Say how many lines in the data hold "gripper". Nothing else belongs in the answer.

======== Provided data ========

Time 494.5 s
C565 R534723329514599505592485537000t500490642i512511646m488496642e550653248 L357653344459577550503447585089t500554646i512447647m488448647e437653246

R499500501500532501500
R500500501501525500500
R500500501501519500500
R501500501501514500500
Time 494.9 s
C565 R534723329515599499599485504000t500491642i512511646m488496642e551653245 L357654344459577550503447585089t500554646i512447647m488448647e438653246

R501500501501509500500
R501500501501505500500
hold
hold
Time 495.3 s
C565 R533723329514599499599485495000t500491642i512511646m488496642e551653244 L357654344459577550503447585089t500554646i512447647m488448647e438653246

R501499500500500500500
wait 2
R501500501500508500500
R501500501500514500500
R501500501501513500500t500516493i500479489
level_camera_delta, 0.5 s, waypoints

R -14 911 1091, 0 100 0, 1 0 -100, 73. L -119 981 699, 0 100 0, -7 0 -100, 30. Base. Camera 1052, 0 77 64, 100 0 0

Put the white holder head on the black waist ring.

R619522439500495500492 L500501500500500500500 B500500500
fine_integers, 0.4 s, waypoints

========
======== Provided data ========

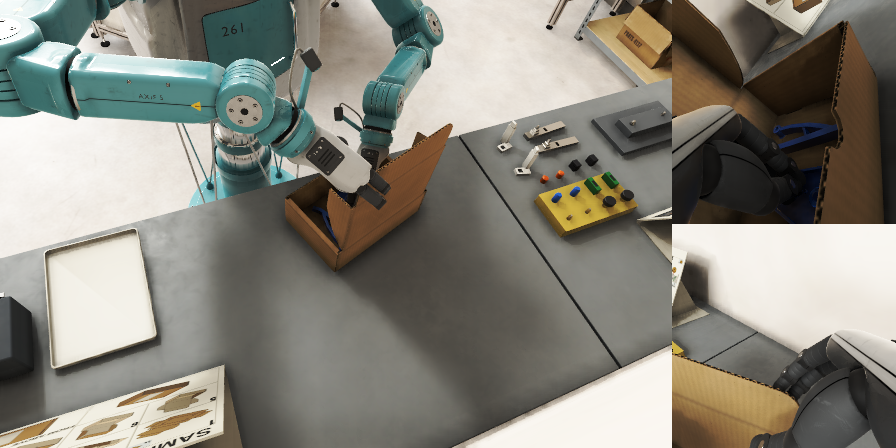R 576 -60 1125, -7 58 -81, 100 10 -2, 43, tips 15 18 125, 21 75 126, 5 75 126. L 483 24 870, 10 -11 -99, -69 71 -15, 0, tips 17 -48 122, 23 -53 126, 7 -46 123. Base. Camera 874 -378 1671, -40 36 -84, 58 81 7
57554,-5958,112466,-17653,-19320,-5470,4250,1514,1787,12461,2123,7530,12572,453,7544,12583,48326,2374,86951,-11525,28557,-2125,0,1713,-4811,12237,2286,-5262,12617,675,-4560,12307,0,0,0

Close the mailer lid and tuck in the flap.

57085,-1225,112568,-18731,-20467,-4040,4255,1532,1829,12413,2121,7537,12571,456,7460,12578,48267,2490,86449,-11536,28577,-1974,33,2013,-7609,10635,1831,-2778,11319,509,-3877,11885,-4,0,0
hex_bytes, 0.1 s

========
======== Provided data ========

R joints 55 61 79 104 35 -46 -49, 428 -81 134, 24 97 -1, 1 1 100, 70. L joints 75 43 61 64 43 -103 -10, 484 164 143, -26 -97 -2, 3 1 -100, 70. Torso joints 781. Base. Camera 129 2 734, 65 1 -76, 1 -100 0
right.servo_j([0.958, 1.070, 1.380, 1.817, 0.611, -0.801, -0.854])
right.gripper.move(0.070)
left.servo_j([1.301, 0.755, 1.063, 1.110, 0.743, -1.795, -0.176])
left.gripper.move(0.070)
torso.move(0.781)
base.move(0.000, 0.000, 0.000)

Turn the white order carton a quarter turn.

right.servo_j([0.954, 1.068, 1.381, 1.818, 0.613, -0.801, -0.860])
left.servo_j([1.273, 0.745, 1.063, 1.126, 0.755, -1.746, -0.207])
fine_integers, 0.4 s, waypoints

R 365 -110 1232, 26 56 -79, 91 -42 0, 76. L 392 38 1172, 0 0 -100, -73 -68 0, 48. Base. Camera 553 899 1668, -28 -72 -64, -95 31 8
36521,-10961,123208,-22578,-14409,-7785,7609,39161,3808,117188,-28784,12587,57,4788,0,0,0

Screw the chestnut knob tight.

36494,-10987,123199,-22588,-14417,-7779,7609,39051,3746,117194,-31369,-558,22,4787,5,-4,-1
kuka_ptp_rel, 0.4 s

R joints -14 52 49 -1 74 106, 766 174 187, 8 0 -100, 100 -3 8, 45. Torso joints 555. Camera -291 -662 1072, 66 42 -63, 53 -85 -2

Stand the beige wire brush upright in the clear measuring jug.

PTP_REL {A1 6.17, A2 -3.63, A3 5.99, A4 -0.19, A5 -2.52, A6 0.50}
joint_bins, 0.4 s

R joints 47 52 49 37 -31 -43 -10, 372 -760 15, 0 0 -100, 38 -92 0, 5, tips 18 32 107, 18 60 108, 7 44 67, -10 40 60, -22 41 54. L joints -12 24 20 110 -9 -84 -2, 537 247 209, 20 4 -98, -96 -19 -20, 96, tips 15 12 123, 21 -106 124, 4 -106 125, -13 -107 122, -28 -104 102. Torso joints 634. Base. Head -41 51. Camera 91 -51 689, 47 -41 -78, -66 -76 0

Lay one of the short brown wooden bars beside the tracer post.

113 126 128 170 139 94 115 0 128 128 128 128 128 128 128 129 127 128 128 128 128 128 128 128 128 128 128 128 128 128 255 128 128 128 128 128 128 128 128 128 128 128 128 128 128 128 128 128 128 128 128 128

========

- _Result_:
2